OREANDA-NEWS. Fitch Ratings says it sees limited risk in the short term of a reversal of recently implemented electricity and gas market reforms in Spain, even when considering the possibility of a new coalition government that may be reliant on political parties with more radical proposals for the energy sector.

However, political risk remains a key sector driver, particularly if radical energy proposals gain wider acceptance in parliament; pending some regulatory updates, mainly related to liberalised electricity activities; and considering the absence of an independent Spanish regulator.

In our view, regulated energy businesses - electricity and gas transmission and distribution - face lower political risk given that current regulatory periods for these activities run until 2019 and 2020, respectively. We also see the natural gas sector being less exposed to political risk as the promotion of natural gas in the country is an important lever to reach European decarbonisation targets - a view that is generally shared by all political parties.

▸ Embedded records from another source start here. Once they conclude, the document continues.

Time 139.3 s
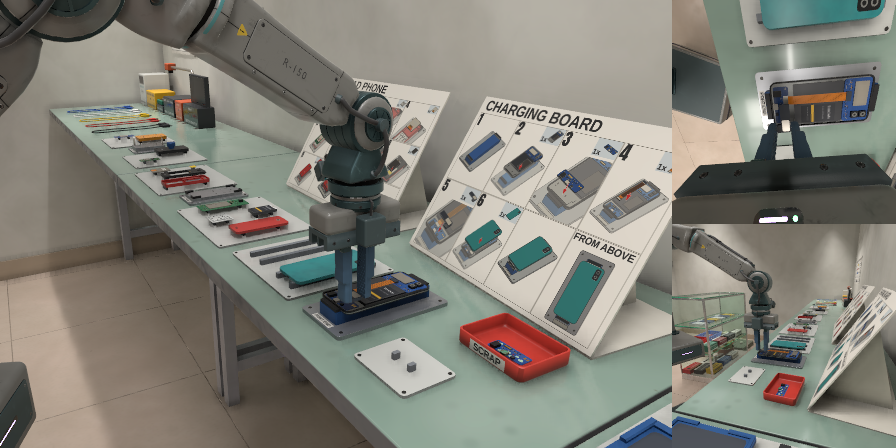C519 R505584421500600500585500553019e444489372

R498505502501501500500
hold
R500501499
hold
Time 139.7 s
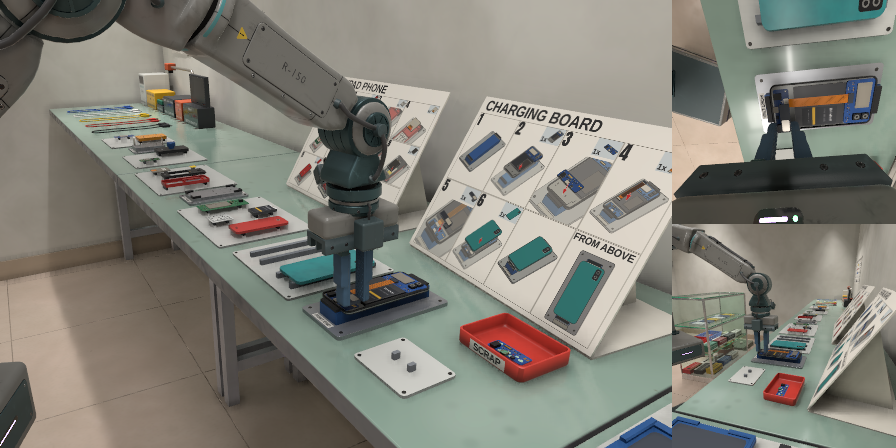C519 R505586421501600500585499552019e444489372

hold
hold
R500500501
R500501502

Fitch views energy reforms, mostly implemented under the Partido Popular (PP) government, as positive for the sustainability and predictability of the gas and electricity sectors despite cuts to the remuneration of utility companies. While those could now be subject to further parliamentary discussion, we see limited risk of them being reversed in the short term given the solid legal framework underpinning these reforms (ie parliamentary majority approval would be required to revoke them) and the demonstrated success on the resolution of structural tariff deficits in Spain.

However, we see potential intervention on specific issues (for example in distributed generation or vulnerable customers) where there could be less acceptance of current legislation or where reviews are pending (ie wholesale market review, national coal plants subsidies, capacity payments, generation taxes or nuclear phase-outs).

The Podemos party supports the most radical energy proposals, including 100% renewable generation capacity by 2050 (ahead of EU targets), gradual coal and nuclear plants closure, derogation of the current utility-friendly royal decree on distributed generation, higher benefits for vulnerable customers (with additional costs borne by utilities) and the end of "windfall revenues" for hydro and nuclear plants. We see most of these proposals as negative for utility companies' cash flows. However, we believe that the Podemos party (20% of the seats in Parliament) would compromise in the event of a coalition government being formed.

Over the long-term, Fitch would look for Spain to define an energy policy that includes a road map to accomplish (or exceed) EU targets on renewables generation, accompanied by adequate remuneration frameworks to attract investments and adequate guarantees for security of supply. We continue to focus on new developments that may threaten the resolution of the tariff deficit in the sector.

If all attempts to form a new governmentby May fail, a new election would be called in June. If a June election re-run fails to deliver a decisive outcome, protracted uncertainty could damage economic confidence, reverse the current benign macro-fiscal dynamics and delay pending regulatory issues, resulting in a worsening operating environment for utilities.